So, the Armed Forces--diverse and deeply enmeshed in our national cyber capability--NEEDS to be a talent factory for cyber. And not "let me audit your system for FISMA compliance" talent, but rather "I'm comfortable working with the Linux kernel" talent.
Unfortunately, uniformed cyber is nowhere near that good right now. We imagine the American soldier to be impeccably outfitted with slick armor, exquisitely trained to be absolutely dominant. This is because DoD has refined its warfighting and training doctrine over decades
But cyber? Cyber is new. We are still figuring out how to do it. But instead of putting the necessary time into breeding great soldiers, we're just treating it like old fashioned warfare. You know how long the Army spends training its new cyber people? 9 months.
Another difference between cyber and kinetic warfare: our elite combat units are extremely selective. They are the best of the best. But for cyber, there is no such upward mobility. So if you have amazing potential, your most likely career path is Cisco or Akamai, not Nerd SEALs.
This brain drain prevents us from improving our doctrine, which prevents us from attracting good talent. It's a bad cycle. The result is that our uniformed servicemembers, the first responders to military AND civilians cyber attacks, are woefully undertrained and underequipped.
Here are our suggestions:
1/3: Create a Cyber Force. Land warfare has the Army. Naval warfare has...the Navy. Every "domain" of warfare has its own branch, which allows that domain to thrive with its own doctrine, customs, training regimens, R&D budget, etc. Why not cyber?
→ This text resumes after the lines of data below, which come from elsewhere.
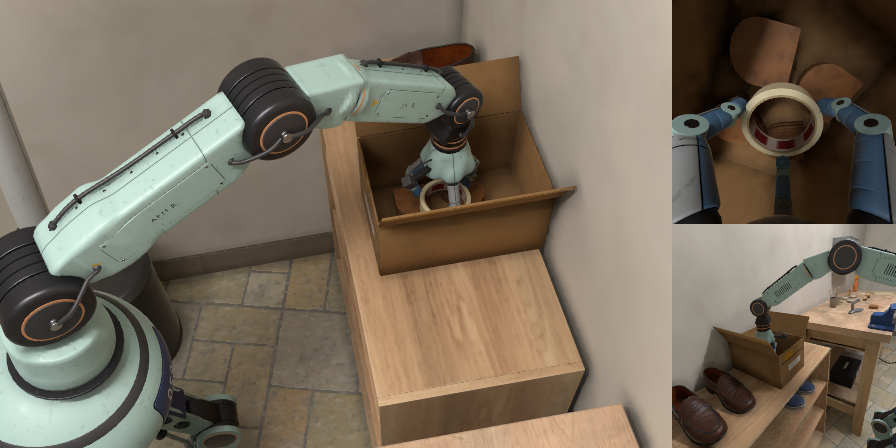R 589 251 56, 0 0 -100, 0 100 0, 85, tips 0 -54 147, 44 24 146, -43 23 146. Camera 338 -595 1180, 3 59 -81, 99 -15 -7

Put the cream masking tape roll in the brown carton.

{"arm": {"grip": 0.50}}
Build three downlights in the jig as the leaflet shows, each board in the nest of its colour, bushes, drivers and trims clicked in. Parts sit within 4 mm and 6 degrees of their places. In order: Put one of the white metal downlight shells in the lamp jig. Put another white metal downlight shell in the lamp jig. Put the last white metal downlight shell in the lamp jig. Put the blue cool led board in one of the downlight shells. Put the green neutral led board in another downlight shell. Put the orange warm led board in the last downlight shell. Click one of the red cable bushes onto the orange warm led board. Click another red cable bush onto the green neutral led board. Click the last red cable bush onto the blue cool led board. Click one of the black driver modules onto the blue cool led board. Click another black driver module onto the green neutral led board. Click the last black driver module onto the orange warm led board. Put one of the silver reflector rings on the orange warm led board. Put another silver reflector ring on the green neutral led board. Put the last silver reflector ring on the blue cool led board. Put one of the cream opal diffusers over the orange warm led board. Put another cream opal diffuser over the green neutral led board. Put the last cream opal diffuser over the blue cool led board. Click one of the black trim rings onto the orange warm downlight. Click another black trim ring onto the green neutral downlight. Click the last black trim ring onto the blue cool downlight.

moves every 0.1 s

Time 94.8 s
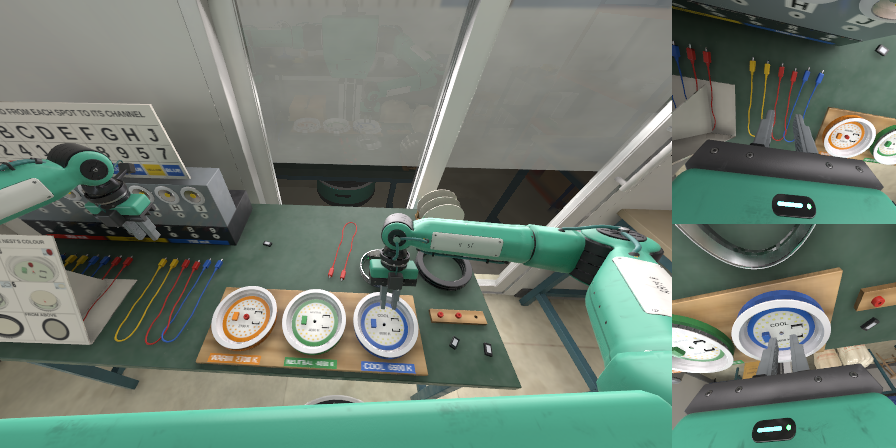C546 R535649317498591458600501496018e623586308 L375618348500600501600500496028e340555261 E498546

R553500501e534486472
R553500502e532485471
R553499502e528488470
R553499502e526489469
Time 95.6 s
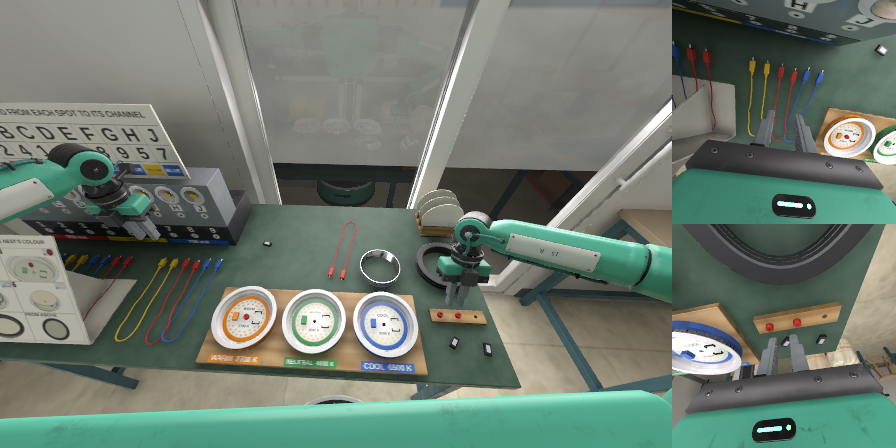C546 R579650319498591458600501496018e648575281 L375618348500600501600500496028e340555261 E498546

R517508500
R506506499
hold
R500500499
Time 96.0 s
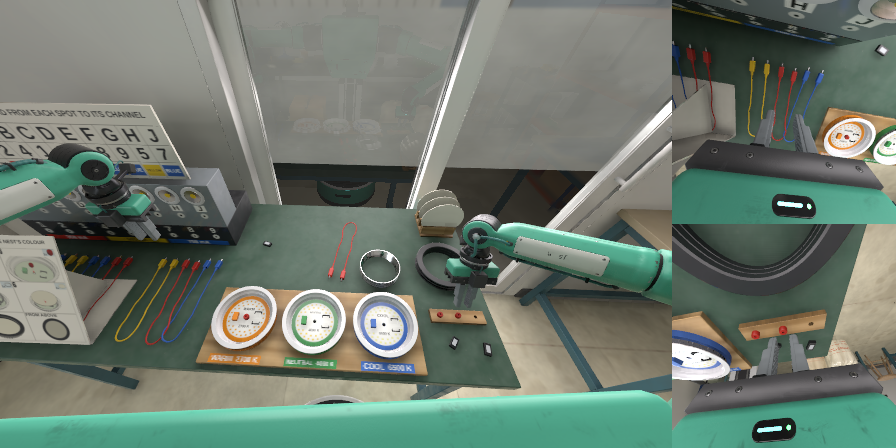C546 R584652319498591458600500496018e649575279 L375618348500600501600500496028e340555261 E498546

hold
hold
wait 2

This would allow us to start treating cyber like its own domain with its own doctrine, rather than an accessory to land warfare, which is how the Army treats it right now.
Another reason: The Secretary of each branch of the service has discretion over promotion practices. I don't need to explain why this matters for recruiting and retaining skills that are in very high demand.
2/3: Create a Cyber National Guard. Our National Guard--the people who show up at natural disasters and rescue you when you get lost hiking--are mostly made up of people with full-time civilian jobs elsewhere. That NG helicopter pilot flies a traffic helicopter during the week.
The corporate cyber world has lots of people who would absolutely put on a uniform part-time and go defend a regional power utility under attack. But right now, the NG is so poor at this that those talented people would be wasting their time.
A Cyber NG attached to the Cyber Force would benefit from the investments, recruitment practices, toolsets, and doctrine developed by the Force. This wouldn't happen overnight. It will take 10+ years. There are no shortcuts to excellence.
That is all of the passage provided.